Provide students with two contrasting descriptions of London from the text, one representing Jekyll's world and one Hyde's. Ask them to write two sentences explaining how each description reflects the character it is associated with, using vocabulary like 'juxtaposition' or 'atmosphere'.

Exit Ticket

Students write one sentence explaining the primary difference between Jekyll's scientific goal and his moral failure. They then list one specific Victorian value that contributed to Jekyll's downfall.
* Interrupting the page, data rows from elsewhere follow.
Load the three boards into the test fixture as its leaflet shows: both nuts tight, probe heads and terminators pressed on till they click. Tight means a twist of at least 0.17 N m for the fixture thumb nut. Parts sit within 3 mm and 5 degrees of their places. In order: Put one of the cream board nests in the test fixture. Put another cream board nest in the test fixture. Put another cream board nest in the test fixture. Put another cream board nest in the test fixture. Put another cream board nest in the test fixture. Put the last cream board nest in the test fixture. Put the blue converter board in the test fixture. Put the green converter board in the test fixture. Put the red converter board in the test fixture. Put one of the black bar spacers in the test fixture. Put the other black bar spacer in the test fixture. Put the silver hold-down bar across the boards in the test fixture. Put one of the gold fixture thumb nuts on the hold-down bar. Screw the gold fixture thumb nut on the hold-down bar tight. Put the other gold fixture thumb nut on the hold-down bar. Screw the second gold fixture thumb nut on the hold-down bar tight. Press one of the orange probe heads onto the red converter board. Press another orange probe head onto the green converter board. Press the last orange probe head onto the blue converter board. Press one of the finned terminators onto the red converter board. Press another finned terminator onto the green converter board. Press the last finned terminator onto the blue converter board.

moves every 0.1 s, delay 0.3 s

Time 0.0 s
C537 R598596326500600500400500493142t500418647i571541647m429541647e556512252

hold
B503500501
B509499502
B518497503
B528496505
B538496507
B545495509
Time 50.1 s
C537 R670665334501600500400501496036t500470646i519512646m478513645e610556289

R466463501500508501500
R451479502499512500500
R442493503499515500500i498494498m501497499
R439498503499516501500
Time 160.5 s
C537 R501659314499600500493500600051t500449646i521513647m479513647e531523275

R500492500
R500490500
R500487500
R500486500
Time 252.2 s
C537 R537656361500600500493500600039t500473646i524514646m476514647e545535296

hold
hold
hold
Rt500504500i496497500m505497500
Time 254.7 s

Frequently Asked Questions

How to teach duality through Jekyll and Hyde excerpts?
Select passages like the door scene or transformation for close reading. Guide students to track language shifts (e.g., 'smooth-faced' Jekyll vs. 'deformity' of Hyde). Follow with pair mapping of dual traits across the text, linking to key quotes for GCSE-level analysis.
What active learning strategies work best for analyzing Jekyll and Hyde?
Use role-plays for Jekyll's internal conflict and jigsaw groups for Victorian contexts to make themes experiential. Think-pair-share on settings builds confidence before whole-class synthesis. These methods, lasting 25-40 minutes, foster ownership, as students debate and perform, retaining abstract ideas through peer interaction.
How does setting mirror duality in Dr Jekyll and Mr Hyde?
Stevenson contrasts orderly London squares with labyrinthine alleys to symbolize Jekyll's repression and Hyde's chaos. Students analyze phrases like 'discoloured wall' for moral decay. This ties to Gothic tradition, helping GCSE responses on atmosphere and character.
How to link Jekyll and Hyde to GCSE assessment objectives?
Target AO1 (textual references), AO2 (language analysis), AO3 (context), and AO4 (Shakespeare links if extended). Activities like debates hit evaluation; ensure students practice PEEL paragraphs on themes. Mock exams with excerpt questions build exam stamina.